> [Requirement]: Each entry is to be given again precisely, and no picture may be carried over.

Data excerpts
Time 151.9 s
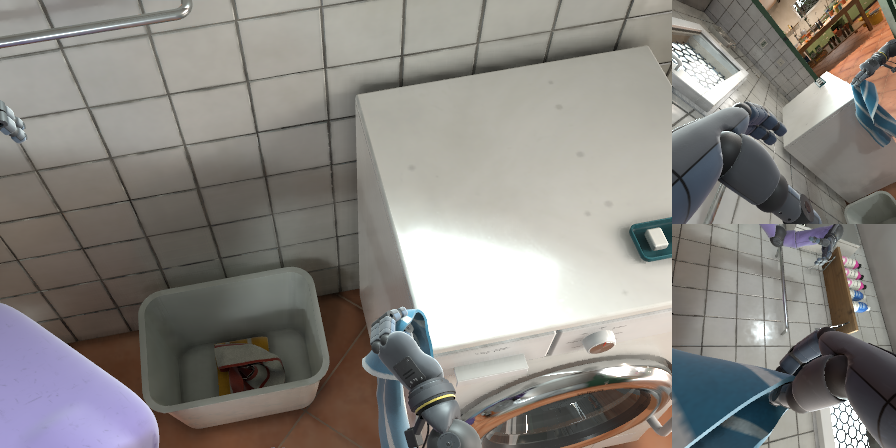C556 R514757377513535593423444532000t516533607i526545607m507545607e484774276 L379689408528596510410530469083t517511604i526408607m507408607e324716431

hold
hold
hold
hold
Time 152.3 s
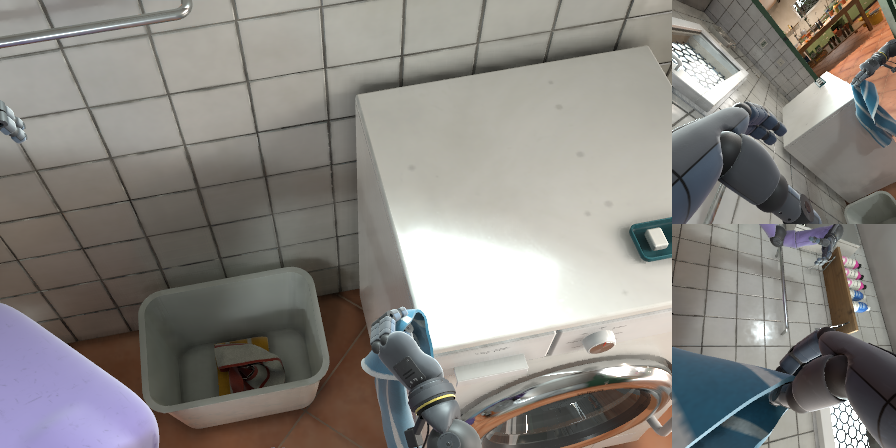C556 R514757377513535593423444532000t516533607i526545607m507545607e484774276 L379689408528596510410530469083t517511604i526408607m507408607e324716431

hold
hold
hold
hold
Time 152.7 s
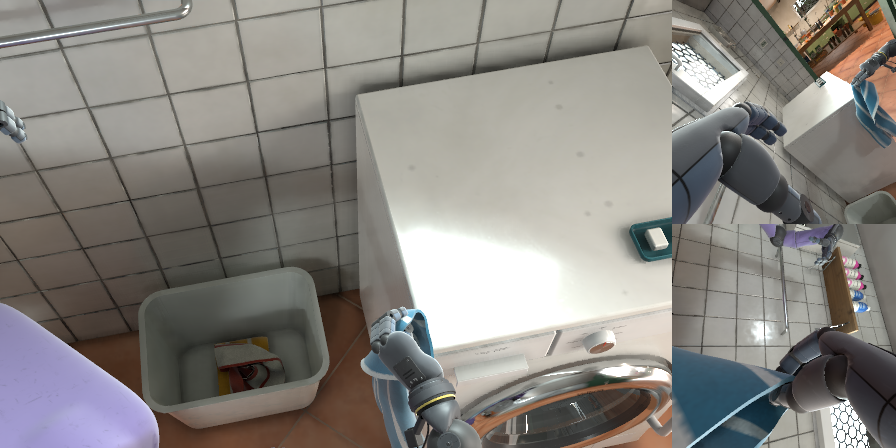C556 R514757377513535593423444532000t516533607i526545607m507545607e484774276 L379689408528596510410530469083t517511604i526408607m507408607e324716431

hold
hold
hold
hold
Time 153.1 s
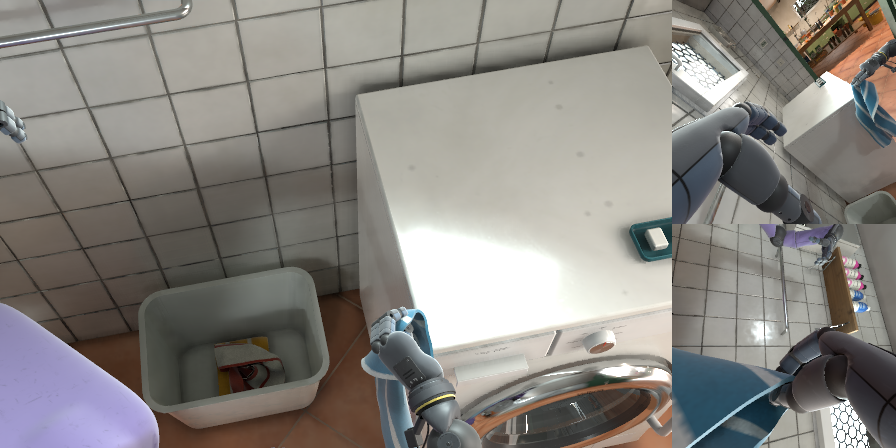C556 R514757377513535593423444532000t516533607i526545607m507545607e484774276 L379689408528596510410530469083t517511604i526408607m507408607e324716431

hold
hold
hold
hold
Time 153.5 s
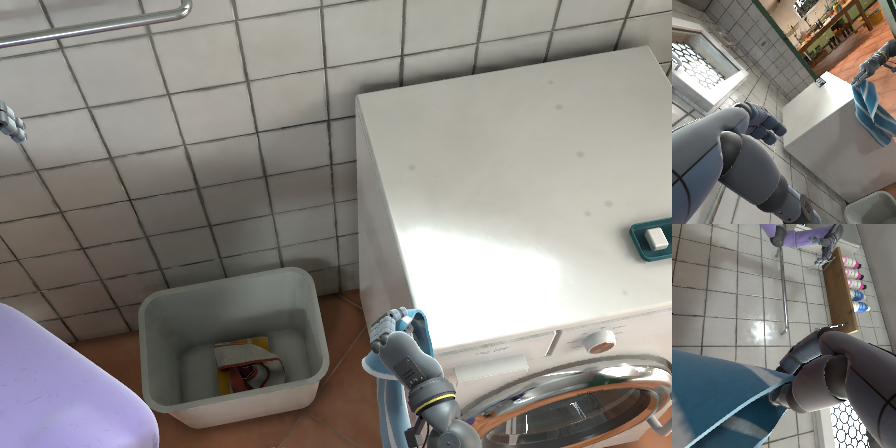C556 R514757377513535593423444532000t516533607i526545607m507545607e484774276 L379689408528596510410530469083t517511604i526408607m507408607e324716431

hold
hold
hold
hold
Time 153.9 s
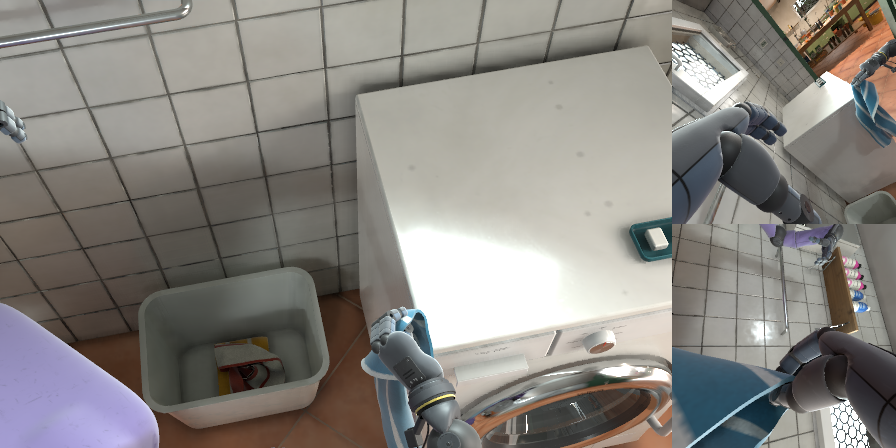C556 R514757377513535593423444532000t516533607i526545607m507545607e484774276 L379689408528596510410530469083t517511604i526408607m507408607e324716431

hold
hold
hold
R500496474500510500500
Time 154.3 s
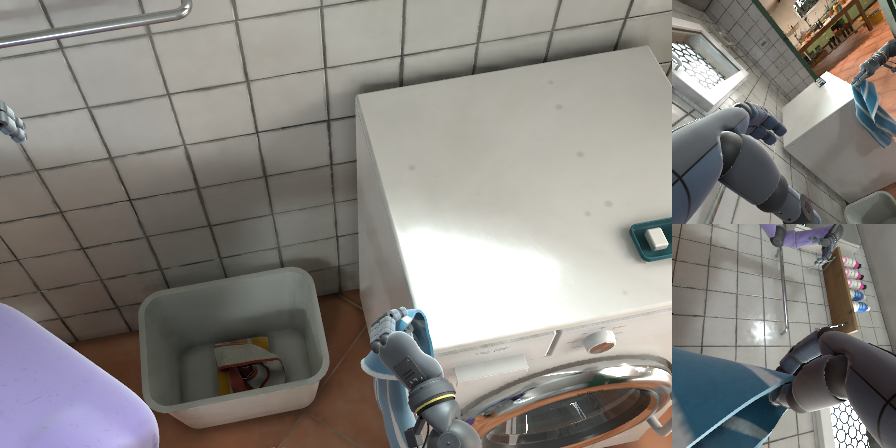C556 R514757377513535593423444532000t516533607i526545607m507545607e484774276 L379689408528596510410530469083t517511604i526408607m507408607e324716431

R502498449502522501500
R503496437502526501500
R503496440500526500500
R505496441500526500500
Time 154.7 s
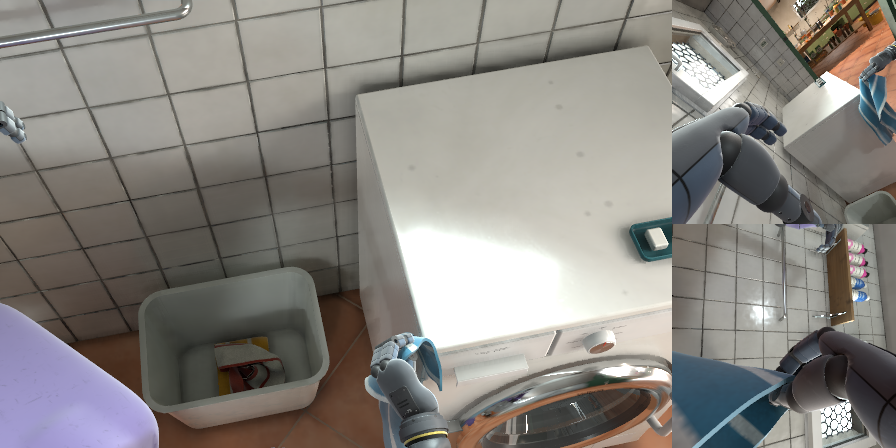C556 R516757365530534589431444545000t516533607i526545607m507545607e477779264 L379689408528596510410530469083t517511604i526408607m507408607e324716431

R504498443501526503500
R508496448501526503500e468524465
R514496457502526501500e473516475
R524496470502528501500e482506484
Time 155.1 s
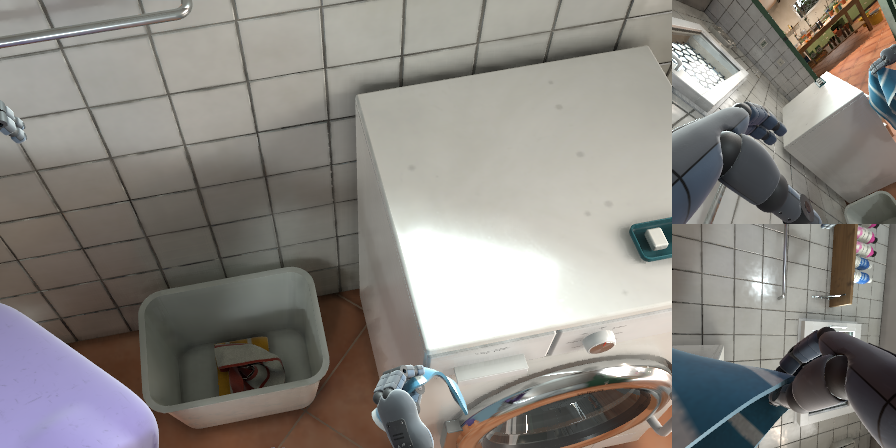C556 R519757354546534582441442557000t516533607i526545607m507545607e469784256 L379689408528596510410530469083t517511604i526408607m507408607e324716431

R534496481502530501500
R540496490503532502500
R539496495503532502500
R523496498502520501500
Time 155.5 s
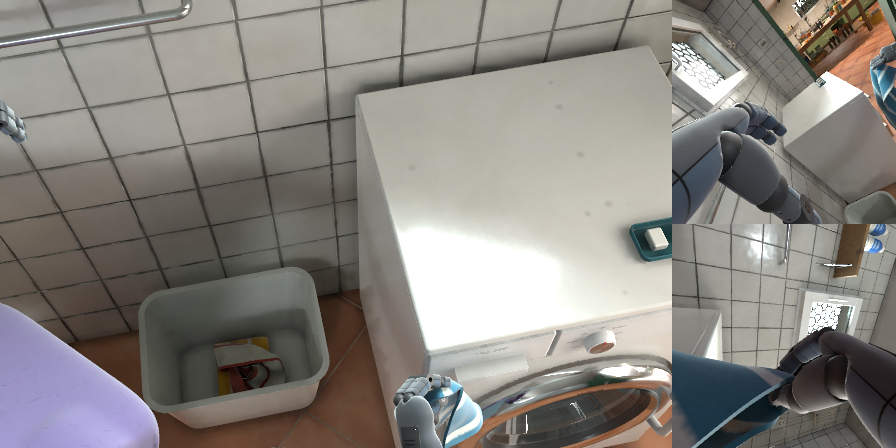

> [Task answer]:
Time 151.9 s
C556 R514757377513535593423444532000t516533607i526545607m507545607e484774276 L379689408528596510410530469083t517511604i526408607m507408607e324716431

hold
hold
hold
hold
Time 152.3 s
C556 R514757377513535593423444532000t516533607i526545607m507545607e484774276 L379689408528596510410530469083t517511604i526408607m507408607e324716431

hold
hold
hold
hold
Time 152.7 s
C556 R514757377513535593423444532000t516533607i526545607m507545607e484774276 L379689408528596510410530469083t517511604i526408607m507408607e324716431

hold
hold
hold
hold
Time 153.1 s
C556 R514757377513535593423444532000t516533607i526545607m507545607e484774276 L379689408528596510410530469083t517511604i526408607m507408607e324716431

hold
hold
hold
hold
Time 153.5 s
C556 R514757377513535593423444532000t516533607i526545607m507545607e484774276 L379689408528596510410530469083t517511604i526408607m507408607e324716431

hold
hold
hold
hold
Time 153.9 s
C556 R514757377513535593423444532000t516533607i526545607m507545607e484774276 L379689408528596510410530469083t517511604i526408607m507408607e324716431

hold
hold
hold
R500496474500510500500
Time 154.3 s
C556 R514757377513535593423444532000t516533607i526545607m507545607e484774276 L379689408528596510410530469083t517511604i526408607m507408607e324716431

R502498449502522501500
R503496437502526501500
R503496440500526500500
R505496441500526500500
Time 154.7 s
C556 R516757365530534589431444545000t516533607i526545607m507545607e477779264 L379689408528596510410530469083t517511604i526408607m507408607e324716431

R504498443501526503500
R508496448501526503500e468524465
R514496457502526501500e473516475
R524496470502528501500e482506484
Time 155.1 s
C556 R519757354546534582441442557000t516533607i526545607m507545607e469784256 L379689408528596510410530469083t517511604i526408607m507408607e324716431

R534496481502530501500
R540496490503532502500
R539496495503532502500
R523496498502520501500
Time 155.5 s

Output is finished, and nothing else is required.